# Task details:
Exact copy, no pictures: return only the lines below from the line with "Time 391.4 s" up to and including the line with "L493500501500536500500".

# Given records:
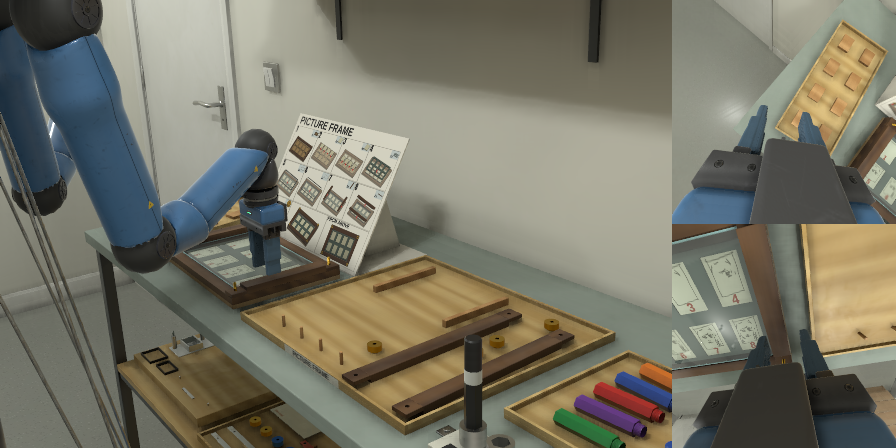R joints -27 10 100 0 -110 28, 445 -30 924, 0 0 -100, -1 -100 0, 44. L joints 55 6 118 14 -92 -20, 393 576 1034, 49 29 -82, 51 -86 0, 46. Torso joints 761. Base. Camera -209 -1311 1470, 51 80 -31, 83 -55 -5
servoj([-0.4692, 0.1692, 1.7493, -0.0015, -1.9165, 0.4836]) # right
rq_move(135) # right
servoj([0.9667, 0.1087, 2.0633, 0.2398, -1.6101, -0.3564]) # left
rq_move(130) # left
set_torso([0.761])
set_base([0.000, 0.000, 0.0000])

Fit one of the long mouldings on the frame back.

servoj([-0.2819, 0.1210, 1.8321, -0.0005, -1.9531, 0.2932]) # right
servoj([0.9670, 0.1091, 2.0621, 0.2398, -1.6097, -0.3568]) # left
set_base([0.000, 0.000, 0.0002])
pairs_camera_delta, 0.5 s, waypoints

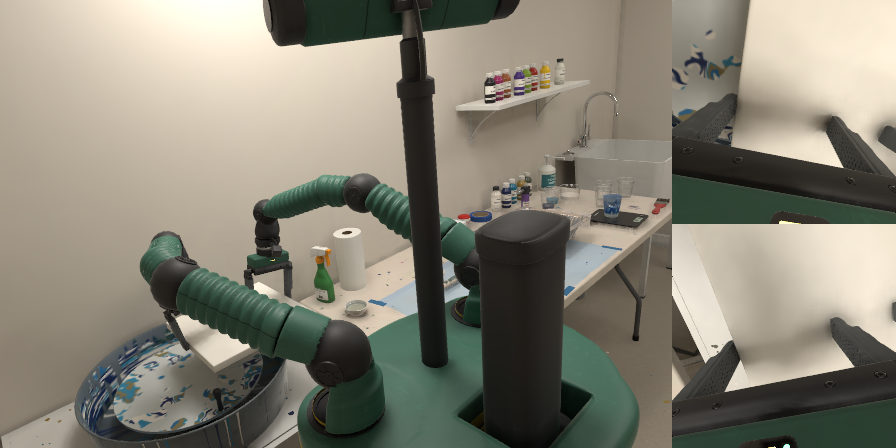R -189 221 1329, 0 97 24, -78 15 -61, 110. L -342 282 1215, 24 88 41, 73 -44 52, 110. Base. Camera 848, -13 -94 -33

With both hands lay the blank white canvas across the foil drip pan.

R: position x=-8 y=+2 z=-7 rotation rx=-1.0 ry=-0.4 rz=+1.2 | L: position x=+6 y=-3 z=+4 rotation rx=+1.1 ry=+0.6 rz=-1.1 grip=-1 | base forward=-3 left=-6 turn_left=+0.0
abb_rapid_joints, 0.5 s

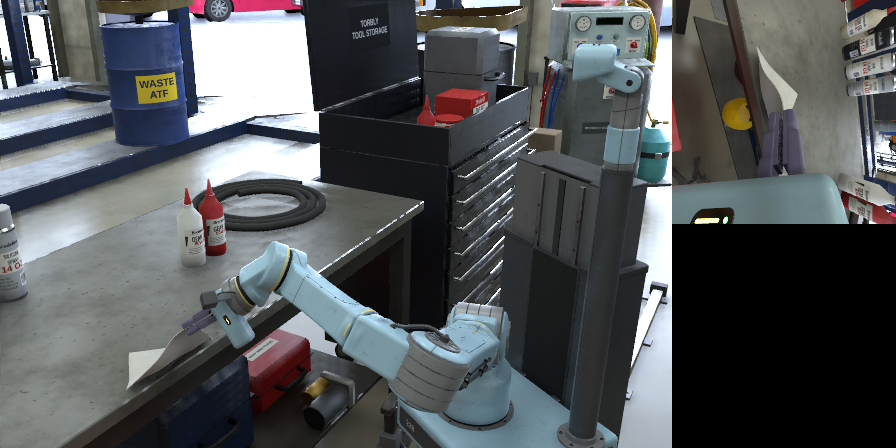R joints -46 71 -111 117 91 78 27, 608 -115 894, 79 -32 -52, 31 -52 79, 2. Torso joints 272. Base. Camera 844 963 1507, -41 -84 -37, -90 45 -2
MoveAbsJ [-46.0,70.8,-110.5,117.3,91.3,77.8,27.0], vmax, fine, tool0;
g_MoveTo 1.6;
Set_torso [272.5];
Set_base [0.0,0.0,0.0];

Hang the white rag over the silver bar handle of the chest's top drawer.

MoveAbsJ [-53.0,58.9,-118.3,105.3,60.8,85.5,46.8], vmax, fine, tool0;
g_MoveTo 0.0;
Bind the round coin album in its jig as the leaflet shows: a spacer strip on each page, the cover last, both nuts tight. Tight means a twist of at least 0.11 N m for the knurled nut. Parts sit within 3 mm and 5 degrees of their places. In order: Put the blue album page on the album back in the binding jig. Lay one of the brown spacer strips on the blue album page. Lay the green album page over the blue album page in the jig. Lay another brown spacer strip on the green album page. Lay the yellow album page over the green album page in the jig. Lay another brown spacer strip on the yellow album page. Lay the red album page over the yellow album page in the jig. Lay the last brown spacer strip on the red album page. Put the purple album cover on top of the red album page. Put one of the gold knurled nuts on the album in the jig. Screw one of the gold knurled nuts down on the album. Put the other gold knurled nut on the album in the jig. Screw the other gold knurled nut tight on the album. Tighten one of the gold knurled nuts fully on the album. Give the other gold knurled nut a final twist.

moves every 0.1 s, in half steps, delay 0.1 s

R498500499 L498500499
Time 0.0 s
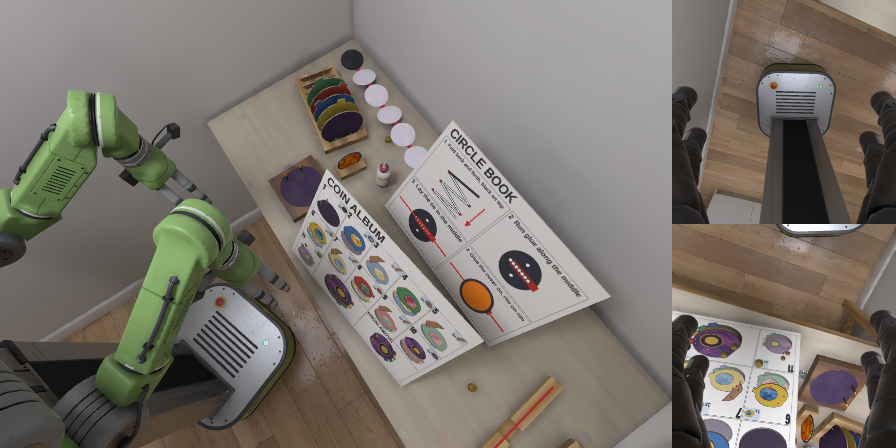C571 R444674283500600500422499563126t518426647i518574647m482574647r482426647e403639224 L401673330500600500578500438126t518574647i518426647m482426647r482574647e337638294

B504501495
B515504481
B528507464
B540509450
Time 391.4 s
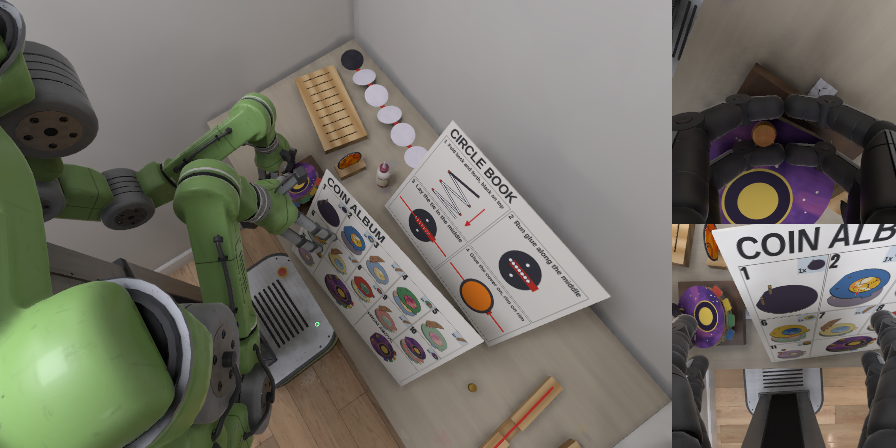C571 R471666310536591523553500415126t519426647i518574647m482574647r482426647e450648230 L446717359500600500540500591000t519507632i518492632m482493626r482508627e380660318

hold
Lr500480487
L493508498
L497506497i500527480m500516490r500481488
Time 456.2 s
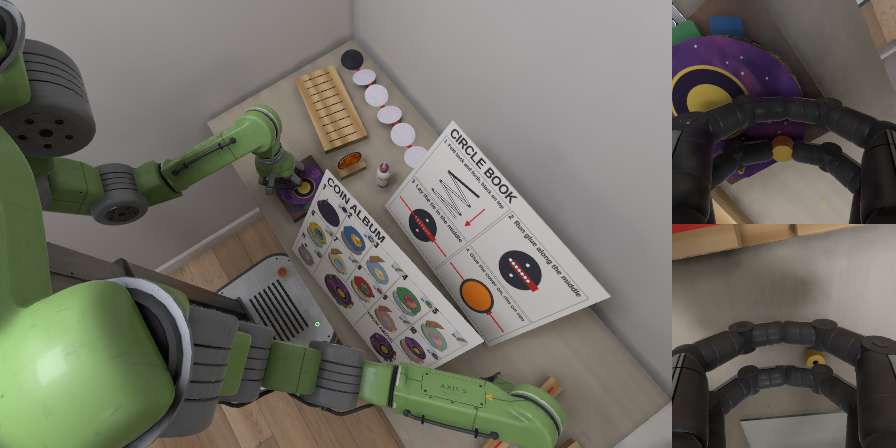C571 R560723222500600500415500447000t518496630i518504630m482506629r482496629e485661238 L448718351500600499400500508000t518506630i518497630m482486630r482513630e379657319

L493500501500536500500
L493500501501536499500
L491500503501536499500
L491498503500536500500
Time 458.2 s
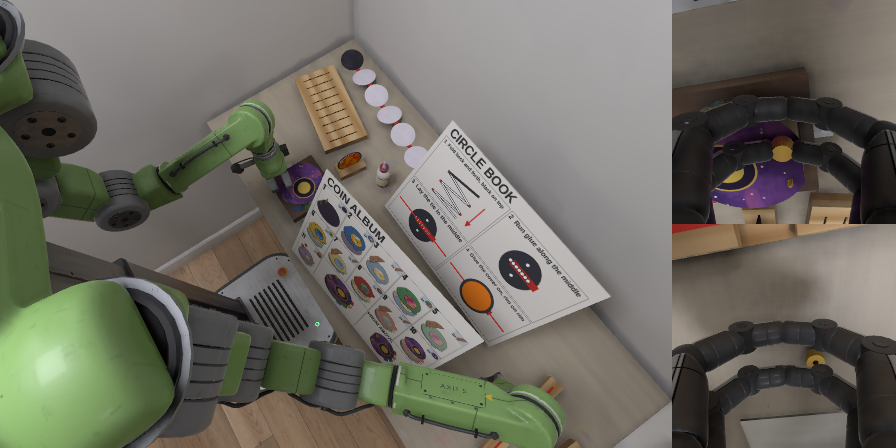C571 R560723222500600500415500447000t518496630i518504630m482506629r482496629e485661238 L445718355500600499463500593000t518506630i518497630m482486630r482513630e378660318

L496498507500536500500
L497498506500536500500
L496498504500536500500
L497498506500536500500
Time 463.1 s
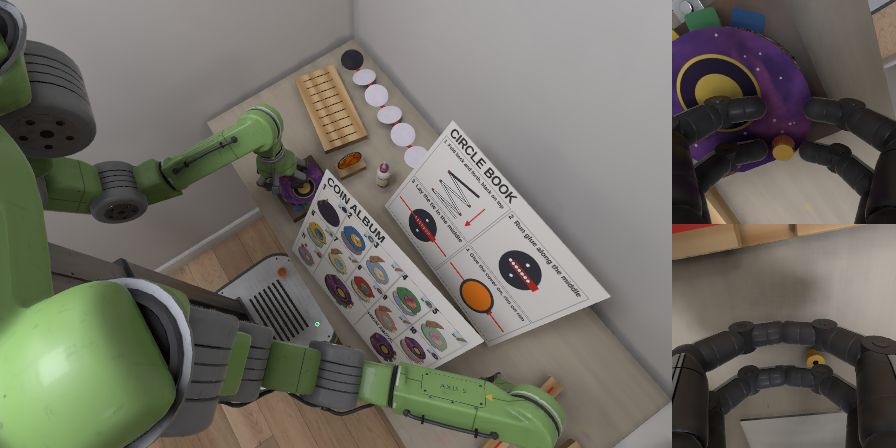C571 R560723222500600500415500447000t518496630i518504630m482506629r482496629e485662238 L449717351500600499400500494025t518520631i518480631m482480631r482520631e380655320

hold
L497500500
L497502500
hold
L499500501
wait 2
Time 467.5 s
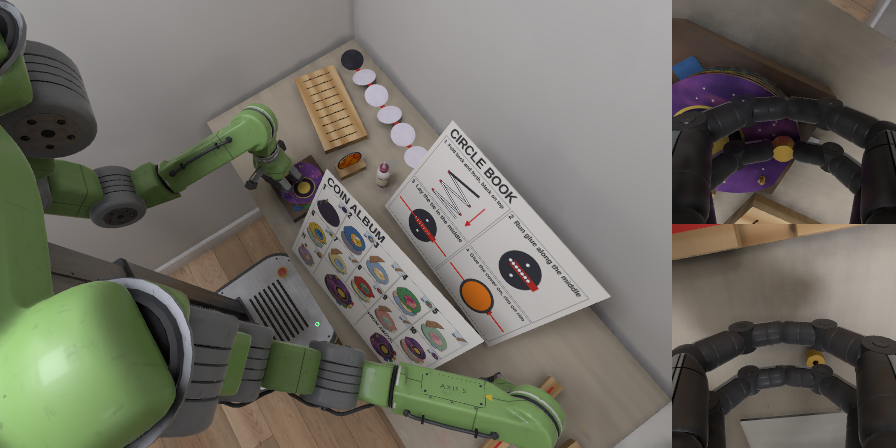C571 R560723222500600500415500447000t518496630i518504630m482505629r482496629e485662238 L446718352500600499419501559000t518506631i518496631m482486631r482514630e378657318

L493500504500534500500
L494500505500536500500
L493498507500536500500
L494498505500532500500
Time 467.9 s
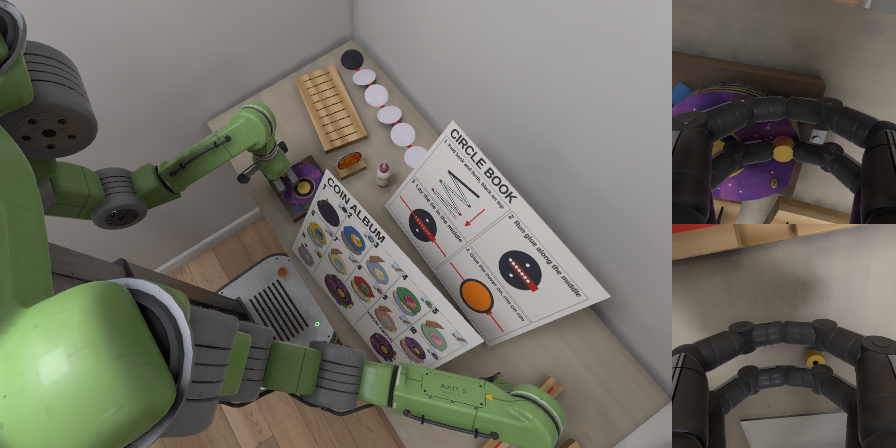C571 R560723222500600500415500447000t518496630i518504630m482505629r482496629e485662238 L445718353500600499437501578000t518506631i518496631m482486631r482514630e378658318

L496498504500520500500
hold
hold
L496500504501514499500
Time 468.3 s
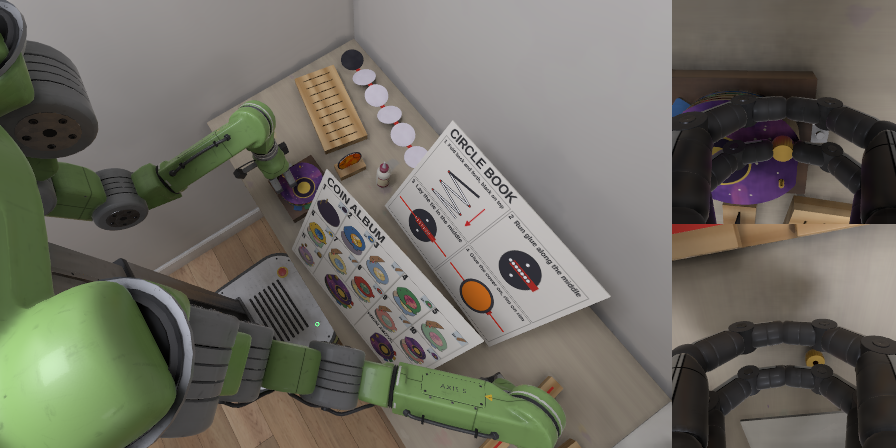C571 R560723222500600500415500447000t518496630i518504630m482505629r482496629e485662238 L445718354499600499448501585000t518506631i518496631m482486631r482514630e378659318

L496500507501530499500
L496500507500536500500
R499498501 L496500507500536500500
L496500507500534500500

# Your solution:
Time 391.4 s
C571 R471666310536591523553500415126t519426647i518574647m482574647r482426647e450648230 L446717359500600500540500591000t519507632i518492632m482493626r482508627e380660318

hold
Lr500480487
L493508498
L497506497i500527480m500516490r500481488
Time 456.2 s
C571 R560723222500600500415500447000t518496630i518504630m482506629r482496629e485661238 L448718351500600499400500508000t518506630i518497630m482486630r482513630e379657319

L493500501500536500500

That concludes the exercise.